Functionally, running parallel agents worked smoothly for me. The UI allowed me to switch between each agent’s conversation and see their progress. One capability the Cursor team highlighted is that you can even have multiple models attempt the exact same prompt in parallel, then compare the results and pick the best solution. For example, you might run Composer alongside an OpenAI GPT-5 Codex agent, maybe even a Claude model, all tackling your feature request simultaneously. The idea is that for tough problems, this increases the chance that at least one agent comes up with a great solution. It is pretty cool to watch different AIs coding in parallel and then cherry-pick the winner or even combine insights.
That said, I’m not sure how often I’d use multi-model parallelism in everyday development. It definitely consumes more tokens/compute (since you’re effectively paying for two or three models to do the job of one), which might not be justified for routine tasks. I see it as a powerful feature for benchmarking model quality or tackling a really difficult problem where you want extra assurance. For most day-to-day feature builds, a single capable model usually suffices.
Overall, the new UI is cleaner and a bit more convenient, but it doesn’t fundamentally change how you work with Cursor.
Other highlights
Code review
One improvement I did notice is that all file changes are now grouped into a single review tab. In earlier versions, you had to open each file separately to see what the agent changed. Now, you can review everything in one place, similar to how we check diffs on GitHub or GitLab. It’s a small change, but it makes reviewing easier and more natural.

In-app Browser
I was really excited about the new built-in browser/DOM inspector tool.

Cursor 2.0 now has a native browser panel that the agent can use to run, test the app, and also forward DOM information to the agent within the editor. In earlier versions, I had to set up a separate Model Context Protocol (MCP) server to let the AI agent interface with a browser for similar thing. This feature will significantly help front-end developers.
Other than that, Cursor 2.0 introduced a Voice Mode, which lets you control the coding agent with speech commands. Using built-in speech-to-text, you can speak your prompt or instructions, and even use custom trigger words to tell the agent when to start coding. I gave this a brief try, and to be honest, I don’t see how it is useful. Personally, I prefer the silence of typing and thinking through the problem. In my workflow, I often need to pause and consider output, tweak a prompt, etc., and doing that out loud felt a bit awkward.
Final take
After a few days of playing with Cursor 2.0, my overall impression is positive. Cursor 2.0 feels like a solid improvement rather than a big leap.
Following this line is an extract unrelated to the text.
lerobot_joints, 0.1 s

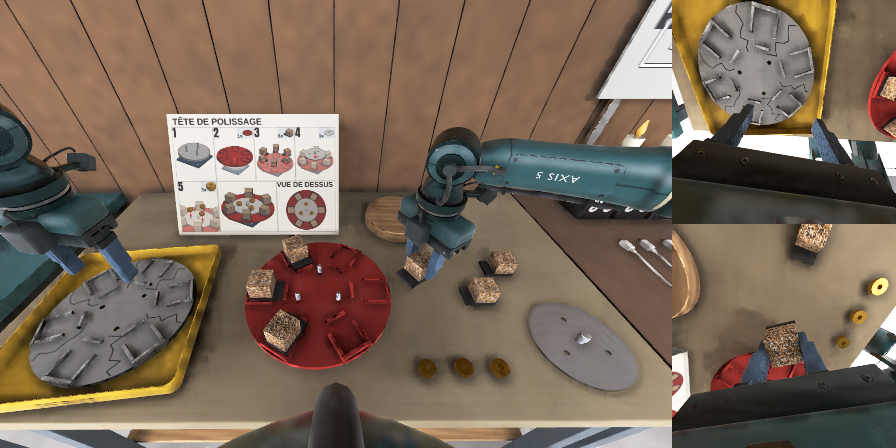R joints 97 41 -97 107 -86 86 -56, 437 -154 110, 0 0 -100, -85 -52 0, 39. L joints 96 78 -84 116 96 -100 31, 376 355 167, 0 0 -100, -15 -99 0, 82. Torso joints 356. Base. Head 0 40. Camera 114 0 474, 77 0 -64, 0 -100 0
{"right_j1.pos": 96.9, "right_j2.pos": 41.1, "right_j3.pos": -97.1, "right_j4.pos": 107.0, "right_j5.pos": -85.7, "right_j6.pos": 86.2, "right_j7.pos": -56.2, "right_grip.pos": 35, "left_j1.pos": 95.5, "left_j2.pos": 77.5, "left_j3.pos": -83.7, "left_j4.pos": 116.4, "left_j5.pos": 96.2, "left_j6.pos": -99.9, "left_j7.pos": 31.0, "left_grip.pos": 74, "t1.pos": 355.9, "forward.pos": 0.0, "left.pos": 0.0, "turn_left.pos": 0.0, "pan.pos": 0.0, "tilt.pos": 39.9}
Composer is a good model, but it will need some time to catch up with other frontier models. Composer is fast, and when used with a structured workflow, it can produce reliable, production-ready code.
The review flow is easier to follow, but most of the core experience remains familiar. Multi-agent mode and the in-app browser are interesting additions.
Overall, it’s a nice upgrade that makes Cursor more polished and practical for everyday development.